O CICV também oferece apoio jurídico e técnico para que os Estados promulguem leis e marcos regulatórios para implementar as suas obrigações internacionais, incluindo prevenir, responsabilizar, investigar e processar, conforme apropriado, desaparecimentos forçados e outros casos de pessoas desaparecidas. O CICV também procura garantir que todas as medidas adotadas cumpram com essas leis e marcos regulatórios. Como parte desse esforço, continua promovendo a ICPPED e a sua efetiva implementação doméstica. Ao traduzir o direito internacional em prática, as diferenças nos sistemas jurídicos significam que não existe um enfoque único para todos os casos. Isso exige adaptar as respostas à ordem jurídica nacional de cada Estado e enfocar a complexidade e a variedade de circunstâncias em que as pessoas desaparecem. Isso permitirá determinar as obrigações resultantes e procurar garantir que estas, incluindo os direitos das famílias à justiça e reparação, sejam plenamente respeitadas pelas autoridades responsáveis.

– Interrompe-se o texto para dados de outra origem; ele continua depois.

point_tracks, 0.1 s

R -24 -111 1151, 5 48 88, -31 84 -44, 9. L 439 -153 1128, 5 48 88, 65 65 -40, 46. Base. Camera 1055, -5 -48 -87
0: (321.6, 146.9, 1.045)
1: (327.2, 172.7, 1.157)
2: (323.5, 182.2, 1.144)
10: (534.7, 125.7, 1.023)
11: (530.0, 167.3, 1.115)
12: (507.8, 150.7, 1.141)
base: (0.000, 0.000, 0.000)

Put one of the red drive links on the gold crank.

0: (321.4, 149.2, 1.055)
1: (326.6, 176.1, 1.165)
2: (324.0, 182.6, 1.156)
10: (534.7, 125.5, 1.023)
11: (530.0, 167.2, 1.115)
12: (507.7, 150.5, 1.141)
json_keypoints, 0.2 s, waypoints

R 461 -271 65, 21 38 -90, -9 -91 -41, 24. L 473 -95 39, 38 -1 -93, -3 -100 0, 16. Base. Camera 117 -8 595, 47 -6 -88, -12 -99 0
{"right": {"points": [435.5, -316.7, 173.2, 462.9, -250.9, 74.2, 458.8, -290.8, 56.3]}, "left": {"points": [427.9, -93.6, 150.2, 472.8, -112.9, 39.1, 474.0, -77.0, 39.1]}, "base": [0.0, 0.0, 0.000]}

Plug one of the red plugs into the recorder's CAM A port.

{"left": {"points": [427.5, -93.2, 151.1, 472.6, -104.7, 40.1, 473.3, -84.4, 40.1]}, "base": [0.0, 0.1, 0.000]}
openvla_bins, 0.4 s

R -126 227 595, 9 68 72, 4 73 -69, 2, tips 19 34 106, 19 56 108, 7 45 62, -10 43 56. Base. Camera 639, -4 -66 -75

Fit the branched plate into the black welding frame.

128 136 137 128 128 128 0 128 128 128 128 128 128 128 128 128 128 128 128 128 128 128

Por último, deve-se lembrar que a responsabilidade de reprimir crimes internacionais, incluindo desaparecimentos forçados, e fazer justiça às vítimas é dos Estados e, em alguns casos, das instituições judiciais internacionais. O CICV apoia as ações destinadas a responsabilizar os responsáveis por crimes internacionais. Contribui para esses esforços, lembrando as obrigações de investigar e processar violações graves do DIH e apoiando os esforços dos Estados para implementá-las.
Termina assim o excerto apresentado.